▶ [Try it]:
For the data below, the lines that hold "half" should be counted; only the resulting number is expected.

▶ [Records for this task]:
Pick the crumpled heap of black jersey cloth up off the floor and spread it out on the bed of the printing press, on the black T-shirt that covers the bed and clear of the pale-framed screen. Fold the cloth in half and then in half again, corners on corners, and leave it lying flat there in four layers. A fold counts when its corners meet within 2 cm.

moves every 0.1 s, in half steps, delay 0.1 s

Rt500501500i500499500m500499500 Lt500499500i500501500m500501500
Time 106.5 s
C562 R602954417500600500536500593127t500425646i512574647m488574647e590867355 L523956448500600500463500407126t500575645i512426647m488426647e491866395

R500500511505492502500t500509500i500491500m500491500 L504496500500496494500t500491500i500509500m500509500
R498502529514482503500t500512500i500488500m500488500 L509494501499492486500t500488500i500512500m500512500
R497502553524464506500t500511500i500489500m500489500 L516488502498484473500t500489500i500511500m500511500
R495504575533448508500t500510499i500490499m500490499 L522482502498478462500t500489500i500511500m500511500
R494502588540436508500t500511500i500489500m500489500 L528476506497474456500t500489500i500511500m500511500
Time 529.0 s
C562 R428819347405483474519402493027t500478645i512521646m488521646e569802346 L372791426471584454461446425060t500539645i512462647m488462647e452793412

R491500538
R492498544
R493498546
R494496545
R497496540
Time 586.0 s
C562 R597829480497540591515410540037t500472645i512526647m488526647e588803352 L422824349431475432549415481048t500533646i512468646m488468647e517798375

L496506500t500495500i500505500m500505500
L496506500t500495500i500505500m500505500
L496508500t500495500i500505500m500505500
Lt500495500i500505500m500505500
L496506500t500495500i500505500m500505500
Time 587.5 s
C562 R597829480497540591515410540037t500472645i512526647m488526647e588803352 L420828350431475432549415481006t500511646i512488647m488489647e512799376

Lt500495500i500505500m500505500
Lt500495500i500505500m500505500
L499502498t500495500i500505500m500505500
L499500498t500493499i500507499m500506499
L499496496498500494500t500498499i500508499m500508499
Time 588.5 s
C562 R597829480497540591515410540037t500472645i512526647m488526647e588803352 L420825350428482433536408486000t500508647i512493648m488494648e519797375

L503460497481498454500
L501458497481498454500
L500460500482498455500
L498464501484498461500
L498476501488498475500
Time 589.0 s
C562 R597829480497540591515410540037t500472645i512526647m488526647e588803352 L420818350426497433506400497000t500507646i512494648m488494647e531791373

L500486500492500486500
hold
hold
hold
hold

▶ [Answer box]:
2